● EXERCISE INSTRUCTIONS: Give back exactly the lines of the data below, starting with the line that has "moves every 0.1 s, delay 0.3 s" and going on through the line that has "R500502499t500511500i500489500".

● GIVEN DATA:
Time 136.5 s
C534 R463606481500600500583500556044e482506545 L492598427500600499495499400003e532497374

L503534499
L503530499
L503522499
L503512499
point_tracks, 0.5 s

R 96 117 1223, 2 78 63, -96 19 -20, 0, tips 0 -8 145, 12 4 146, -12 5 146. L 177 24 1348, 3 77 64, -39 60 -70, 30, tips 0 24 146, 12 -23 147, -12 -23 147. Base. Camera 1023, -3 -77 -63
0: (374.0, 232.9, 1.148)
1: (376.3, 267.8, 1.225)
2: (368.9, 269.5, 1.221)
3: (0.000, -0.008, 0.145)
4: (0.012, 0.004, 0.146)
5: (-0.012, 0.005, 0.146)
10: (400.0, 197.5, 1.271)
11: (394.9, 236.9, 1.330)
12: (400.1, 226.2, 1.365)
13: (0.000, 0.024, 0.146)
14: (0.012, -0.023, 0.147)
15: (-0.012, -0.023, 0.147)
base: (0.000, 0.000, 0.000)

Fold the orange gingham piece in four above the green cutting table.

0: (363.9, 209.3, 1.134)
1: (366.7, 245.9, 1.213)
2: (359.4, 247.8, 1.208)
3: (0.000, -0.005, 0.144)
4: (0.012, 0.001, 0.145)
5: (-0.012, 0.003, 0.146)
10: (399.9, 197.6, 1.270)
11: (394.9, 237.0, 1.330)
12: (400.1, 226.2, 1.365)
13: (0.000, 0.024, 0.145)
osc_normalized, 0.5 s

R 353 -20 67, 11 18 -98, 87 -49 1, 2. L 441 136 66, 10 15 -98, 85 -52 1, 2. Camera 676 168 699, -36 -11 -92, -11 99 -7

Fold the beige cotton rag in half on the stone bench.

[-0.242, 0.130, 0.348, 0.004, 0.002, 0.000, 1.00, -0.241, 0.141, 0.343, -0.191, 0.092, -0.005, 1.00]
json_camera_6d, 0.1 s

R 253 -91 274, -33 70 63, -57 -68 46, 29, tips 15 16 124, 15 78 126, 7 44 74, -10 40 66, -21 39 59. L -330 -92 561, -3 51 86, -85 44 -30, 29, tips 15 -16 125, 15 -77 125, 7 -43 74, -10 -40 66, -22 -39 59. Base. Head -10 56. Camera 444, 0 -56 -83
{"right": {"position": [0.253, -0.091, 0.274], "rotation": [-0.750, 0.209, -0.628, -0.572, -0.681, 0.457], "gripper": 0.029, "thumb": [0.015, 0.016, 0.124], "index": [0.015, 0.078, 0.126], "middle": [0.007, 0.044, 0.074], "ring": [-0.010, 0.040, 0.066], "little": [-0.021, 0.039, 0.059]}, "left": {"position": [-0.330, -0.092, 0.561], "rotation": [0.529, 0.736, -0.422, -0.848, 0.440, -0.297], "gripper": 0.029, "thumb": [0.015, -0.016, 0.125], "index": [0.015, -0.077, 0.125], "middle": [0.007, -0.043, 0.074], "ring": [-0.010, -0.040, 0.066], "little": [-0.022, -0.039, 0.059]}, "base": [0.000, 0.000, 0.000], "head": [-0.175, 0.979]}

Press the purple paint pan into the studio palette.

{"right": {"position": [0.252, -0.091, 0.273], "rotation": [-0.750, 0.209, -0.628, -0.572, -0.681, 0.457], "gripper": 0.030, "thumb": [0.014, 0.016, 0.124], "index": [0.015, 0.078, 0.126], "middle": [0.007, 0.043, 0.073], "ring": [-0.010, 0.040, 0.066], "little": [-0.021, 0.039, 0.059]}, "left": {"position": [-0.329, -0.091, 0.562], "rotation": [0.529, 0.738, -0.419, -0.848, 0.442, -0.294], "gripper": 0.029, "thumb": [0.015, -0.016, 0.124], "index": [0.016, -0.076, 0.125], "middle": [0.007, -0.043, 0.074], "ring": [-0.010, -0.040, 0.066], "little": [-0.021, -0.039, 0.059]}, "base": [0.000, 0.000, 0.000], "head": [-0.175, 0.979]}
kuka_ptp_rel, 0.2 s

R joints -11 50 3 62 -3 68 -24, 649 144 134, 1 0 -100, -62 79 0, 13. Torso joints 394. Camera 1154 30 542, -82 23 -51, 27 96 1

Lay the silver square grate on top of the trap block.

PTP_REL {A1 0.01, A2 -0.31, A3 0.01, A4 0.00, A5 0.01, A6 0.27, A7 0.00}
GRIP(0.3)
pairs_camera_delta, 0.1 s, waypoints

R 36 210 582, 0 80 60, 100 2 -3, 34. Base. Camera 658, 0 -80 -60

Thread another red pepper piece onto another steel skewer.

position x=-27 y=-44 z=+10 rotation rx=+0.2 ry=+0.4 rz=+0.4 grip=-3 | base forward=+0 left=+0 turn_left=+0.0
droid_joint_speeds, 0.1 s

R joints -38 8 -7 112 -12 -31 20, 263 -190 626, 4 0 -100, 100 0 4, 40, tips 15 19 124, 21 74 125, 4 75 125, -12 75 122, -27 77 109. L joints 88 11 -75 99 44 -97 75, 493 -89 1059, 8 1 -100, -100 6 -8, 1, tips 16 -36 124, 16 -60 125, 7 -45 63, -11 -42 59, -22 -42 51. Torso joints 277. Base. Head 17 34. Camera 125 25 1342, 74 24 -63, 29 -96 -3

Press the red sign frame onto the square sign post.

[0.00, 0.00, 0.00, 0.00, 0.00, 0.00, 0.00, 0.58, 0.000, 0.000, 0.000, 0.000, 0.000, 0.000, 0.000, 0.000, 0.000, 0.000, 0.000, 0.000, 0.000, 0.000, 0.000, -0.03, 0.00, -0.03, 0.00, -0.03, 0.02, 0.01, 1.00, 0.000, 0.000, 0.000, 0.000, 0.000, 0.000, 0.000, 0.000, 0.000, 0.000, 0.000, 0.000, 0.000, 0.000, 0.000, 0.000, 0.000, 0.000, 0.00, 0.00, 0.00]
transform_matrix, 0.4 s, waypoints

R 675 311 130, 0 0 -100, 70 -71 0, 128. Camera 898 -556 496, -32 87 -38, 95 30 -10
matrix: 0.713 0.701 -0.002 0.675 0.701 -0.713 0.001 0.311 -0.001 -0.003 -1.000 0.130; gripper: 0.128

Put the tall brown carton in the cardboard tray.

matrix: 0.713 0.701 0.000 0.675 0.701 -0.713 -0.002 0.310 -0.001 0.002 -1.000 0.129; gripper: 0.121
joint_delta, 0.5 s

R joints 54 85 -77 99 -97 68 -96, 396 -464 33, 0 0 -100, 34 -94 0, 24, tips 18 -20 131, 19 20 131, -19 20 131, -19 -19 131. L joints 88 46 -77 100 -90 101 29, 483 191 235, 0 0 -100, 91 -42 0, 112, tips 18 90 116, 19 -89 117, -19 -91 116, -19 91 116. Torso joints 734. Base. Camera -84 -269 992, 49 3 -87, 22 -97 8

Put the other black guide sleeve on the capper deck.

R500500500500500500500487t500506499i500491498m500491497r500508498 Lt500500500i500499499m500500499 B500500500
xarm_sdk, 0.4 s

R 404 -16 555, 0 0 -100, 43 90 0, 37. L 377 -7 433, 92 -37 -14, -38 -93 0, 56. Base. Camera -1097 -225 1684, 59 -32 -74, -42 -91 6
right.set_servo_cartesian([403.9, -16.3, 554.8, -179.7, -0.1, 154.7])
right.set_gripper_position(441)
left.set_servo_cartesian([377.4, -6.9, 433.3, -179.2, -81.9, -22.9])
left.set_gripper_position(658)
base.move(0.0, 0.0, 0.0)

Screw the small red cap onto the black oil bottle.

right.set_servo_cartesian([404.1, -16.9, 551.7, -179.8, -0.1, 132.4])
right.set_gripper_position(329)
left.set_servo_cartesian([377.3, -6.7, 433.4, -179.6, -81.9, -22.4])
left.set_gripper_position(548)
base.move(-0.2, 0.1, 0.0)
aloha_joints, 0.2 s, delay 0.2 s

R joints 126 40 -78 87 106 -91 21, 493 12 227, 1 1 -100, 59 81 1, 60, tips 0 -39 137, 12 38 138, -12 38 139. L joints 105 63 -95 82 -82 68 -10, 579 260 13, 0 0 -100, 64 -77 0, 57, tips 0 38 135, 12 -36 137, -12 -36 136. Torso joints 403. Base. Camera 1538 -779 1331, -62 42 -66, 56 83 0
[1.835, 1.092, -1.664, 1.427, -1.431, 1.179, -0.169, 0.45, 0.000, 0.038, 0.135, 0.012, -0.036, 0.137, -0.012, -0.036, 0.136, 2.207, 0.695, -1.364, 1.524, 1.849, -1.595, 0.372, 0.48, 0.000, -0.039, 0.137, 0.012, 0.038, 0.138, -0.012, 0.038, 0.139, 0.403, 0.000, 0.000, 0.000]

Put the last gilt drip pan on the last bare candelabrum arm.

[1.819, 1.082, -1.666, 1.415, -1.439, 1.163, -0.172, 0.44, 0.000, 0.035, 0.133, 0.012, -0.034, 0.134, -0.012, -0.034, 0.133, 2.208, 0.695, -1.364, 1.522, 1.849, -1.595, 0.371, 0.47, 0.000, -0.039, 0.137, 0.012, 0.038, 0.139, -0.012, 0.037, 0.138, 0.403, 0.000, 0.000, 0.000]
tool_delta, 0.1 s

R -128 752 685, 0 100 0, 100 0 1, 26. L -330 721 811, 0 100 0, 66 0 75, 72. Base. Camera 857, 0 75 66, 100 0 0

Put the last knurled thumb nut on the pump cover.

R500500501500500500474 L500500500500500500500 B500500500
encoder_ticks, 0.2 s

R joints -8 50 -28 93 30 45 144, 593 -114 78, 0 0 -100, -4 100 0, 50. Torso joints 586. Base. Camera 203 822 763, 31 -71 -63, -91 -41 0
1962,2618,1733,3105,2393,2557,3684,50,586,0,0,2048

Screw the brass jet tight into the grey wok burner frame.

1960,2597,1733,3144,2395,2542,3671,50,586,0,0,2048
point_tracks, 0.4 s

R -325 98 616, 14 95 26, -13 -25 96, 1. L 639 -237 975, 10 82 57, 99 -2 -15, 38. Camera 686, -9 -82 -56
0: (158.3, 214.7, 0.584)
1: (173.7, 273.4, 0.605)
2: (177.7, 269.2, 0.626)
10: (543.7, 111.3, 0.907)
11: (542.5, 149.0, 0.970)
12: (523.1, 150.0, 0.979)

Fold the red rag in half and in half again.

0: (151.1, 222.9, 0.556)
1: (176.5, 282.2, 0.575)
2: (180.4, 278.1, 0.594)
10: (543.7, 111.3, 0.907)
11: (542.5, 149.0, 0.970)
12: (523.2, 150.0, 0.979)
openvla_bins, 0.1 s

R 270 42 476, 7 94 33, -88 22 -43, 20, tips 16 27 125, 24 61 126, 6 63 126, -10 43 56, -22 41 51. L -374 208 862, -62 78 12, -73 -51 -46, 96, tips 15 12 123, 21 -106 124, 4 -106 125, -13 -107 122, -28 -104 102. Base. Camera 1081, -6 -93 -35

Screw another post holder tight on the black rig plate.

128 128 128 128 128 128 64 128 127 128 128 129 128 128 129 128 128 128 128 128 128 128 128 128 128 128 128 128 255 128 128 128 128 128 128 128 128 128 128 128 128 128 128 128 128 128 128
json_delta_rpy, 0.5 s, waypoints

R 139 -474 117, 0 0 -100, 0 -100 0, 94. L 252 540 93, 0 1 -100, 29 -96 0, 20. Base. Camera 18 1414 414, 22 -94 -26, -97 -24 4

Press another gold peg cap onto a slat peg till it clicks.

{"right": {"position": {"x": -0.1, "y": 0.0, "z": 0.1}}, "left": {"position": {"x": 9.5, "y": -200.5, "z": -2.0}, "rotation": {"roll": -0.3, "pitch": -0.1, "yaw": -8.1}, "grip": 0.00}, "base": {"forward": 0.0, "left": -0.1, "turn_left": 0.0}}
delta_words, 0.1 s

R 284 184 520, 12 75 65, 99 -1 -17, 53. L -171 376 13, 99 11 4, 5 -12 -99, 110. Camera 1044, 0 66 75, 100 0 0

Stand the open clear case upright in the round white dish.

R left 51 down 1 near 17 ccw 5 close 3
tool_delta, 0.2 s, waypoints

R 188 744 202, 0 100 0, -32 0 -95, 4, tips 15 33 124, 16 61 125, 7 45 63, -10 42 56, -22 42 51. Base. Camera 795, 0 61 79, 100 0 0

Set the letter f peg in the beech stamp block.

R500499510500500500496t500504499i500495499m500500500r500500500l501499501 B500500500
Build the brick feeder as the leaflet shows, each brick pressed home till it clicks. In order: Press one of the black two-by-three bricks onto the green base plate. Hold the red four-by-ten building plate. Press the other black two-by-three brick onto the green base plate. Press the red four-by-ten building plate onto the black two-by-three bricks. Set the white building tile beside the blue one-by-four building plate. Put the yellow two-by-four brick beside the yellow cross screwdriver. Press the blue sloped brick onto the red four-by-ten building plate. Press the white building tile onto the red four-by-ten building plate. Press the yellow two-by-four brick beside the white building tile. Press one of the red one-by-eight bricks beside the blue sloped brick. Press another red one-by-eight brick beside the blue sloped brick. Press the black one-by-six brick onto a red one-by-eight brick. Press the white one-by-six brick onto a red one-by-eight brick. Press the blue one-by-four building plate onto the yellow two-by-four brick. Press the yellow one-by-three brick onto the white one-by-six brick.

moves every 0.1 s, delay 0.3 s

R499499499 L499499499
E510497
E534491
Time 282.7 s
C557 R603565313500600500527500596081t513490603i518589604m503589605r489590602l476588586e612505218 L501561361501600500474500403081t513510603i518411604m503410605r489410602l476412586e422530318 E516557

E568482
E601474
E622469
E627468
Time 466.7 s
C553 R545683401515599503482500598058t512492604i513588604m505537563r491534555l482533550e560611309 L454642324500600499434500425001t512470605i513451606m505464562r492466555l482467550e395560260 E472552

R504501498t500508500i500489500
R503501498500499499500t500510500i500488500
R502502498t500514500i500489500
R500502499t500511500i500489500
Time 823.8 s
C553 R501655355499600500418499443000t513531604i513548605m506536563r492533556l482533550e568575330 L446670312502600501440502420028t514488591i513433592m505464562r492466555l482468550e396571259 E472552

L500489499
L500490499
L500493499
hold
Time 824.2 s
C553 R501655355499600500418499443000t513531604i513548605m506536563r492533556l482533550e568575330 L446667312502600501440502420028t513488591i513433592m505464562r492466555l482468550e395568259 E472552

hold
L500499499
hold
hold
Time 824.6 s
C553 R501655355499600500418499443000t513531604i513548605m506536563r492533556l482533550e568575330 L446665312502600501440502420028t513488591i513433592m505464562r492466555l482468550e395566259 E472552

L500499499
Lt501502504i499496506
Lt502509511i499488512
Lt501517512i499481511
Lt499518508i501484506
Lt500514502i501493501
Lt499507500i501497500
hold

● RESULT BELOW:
moves every 0.1 s, delay 0.3 s

R499499499 L499499499
E510497
E534491
Time 282.7 s
C557 R603565313500600500527500596081t513490603i518589604m503589605r489590602l476588586e612505218 L501561361501600500474500403081t513510603i518411604m503410605r489410602l476412586e422530318 E516557

E568482
E601474
E622469
E627468
Time 466.7 s
C553 R545683401515599503482500598058t512492604i513588604m505537563r491534555l482533550e560611309 L454642324500600499434500425001t512470605i513451606m505464562r492466555l482467550e395560260 E472552

R504501498t500508500i500489500
R503501498500499499500t500510500i500488500
R502502498t500514500i500489500
R500502499t500511500i500489500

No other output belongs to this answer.